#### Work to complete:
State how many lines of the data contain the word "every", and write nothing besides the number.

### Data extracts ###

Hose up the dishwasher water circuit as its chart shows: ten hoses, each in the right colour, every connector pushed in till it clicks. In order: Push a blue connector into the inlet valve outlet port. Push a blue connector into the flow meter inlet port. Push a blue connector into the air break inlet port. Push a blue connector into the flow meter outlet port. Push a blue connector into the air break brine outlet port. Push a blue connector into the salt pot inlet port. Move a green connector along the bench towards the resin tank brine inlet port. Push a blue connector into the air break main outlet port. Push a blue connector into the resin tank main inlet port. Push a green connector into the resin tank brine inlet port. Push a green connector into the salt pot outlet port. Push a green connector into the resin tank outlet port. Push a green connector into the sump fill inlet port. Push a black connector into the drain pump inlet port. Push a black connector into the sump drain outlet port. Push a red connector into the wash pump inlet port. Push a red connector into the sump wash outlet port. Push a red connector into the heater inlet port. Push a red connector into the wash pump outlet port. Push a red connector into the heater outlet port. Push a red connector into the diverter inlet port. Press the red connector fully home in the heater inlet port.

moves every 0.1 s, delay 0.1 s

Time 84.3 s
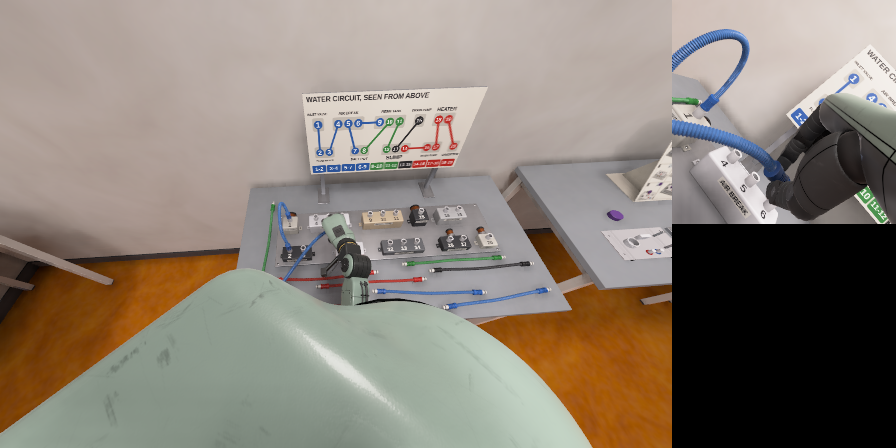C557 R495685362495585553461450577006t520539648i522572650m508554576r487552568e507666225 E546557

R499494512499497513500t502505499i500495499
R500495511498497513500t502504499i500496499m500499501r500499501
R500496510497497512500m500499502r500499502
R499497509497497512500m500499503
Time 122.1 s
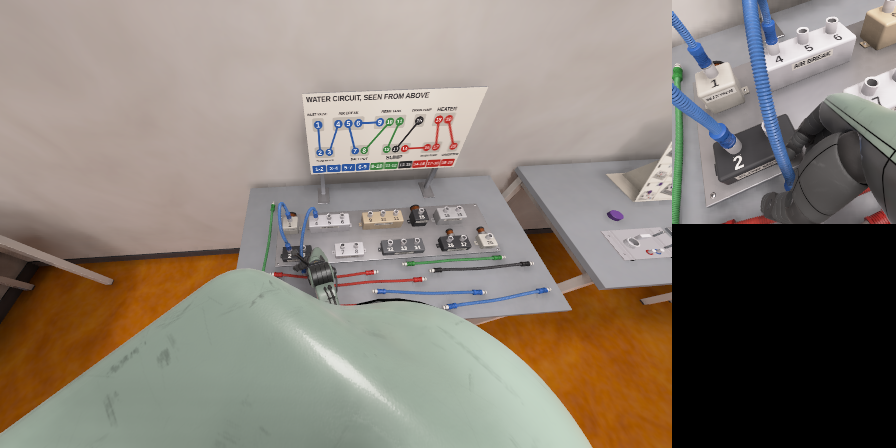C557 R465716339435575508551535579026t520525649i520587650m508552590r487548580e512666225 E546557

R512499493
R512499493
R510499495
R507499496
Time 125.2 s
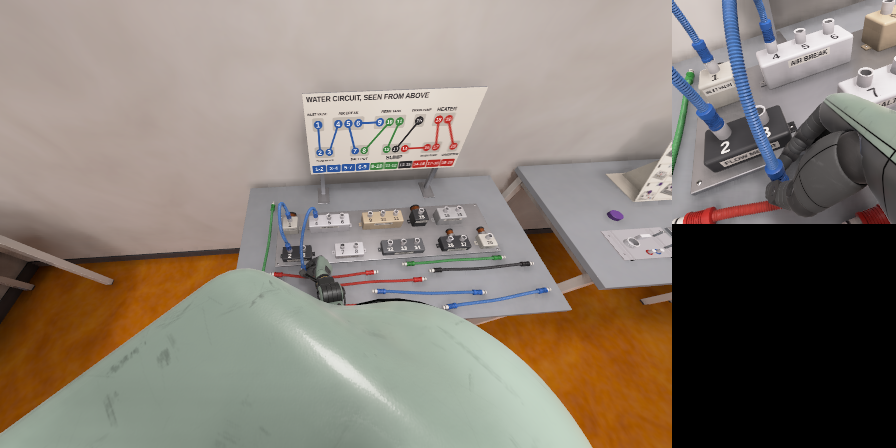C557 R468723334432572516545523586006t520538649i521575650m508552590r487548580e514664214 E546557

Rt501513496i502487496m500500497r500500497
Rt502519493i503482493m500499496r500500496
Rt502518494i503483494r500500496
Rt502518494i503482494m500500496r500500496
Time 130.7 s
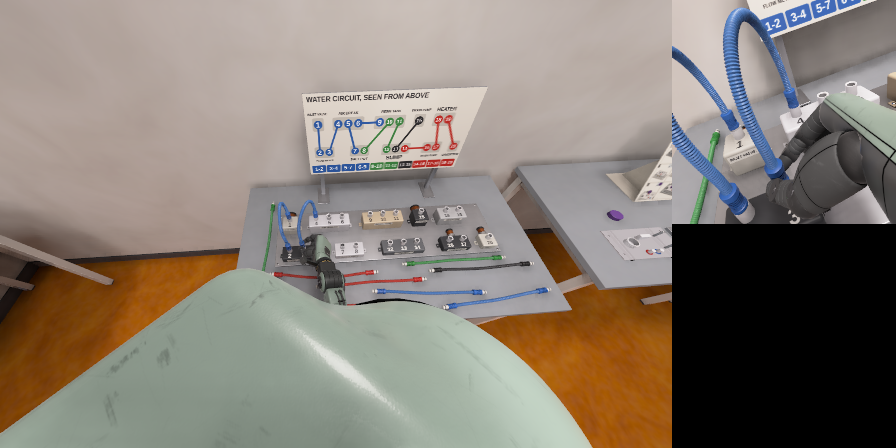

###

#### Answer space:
2